= Coordinated diagnostics =

Diagnostic procedure

Coordinated diagnostics is a portion of the coordinated care healthcare model that focuses on diagnostic workflow, real-time data flow, information systems, expertise, and informed decision making. When practiced, coordinated diagnostics integrates the diagnostic data and activities of care providers, testing facilities, information systems providers, diagnostic domain experts, payers, and patients.
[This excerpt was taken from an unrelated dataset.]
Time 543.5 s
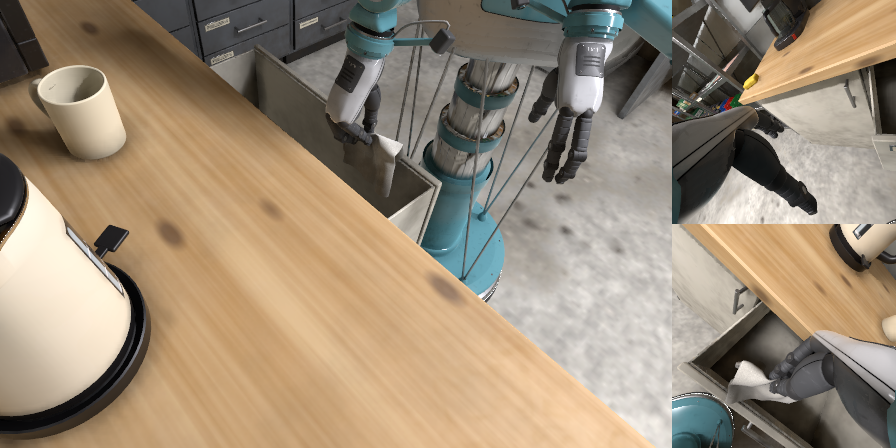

Coordinated diagnostics maximizes the effective use of diagnostic information and resources across the healthcare continuum to improve patient care while reducing overall costs.

==Practice==
When practicing coordinated diagnostics, actors within the healthcare continuum:
- Decide to perform particular diagnostic tests based on balancing the trade-offs between optimizing the patient’s heath outcome while minimizing the cost of the diagnostic testing, treatment episodes, and overall patient care across episodes.
- Interpret diagnostic results accurately and completely based on a complete set of patient information.
- Communicate diagnostic information in real time to healthcare continuum actors that can take action.
- Engage patients and patient advocates in the diagnostic testing, data exchange, decision making, and action taking activities.

To fully perform these activities, actors across the healthcare continuum need:
- A complete view of results and interpretations from prior diagnostic testing for the patient
- Prior diagnostic tests ordered for the patient that have not yet been resulted
- Relevant patient information such as medication history and family history
- Informed methodologies and tools that use all available information to guide decision makers through coordinated diagnostic activities
- Access to domain experts (e.g., pathologists) who provide consultative services
- Feedback mechanisms that organize and analyze historic diagnostic information to improve efficacy of the coordinated diagnostic processes

==Industry applicability==
The concept of coordinated diagnostics as a component of coordinated care is new to the Healthcare industry and its applicability to various industry challenges such as EHR interoperability and the correlation of diagnostic results across disciplines makes it a useful organizing principle.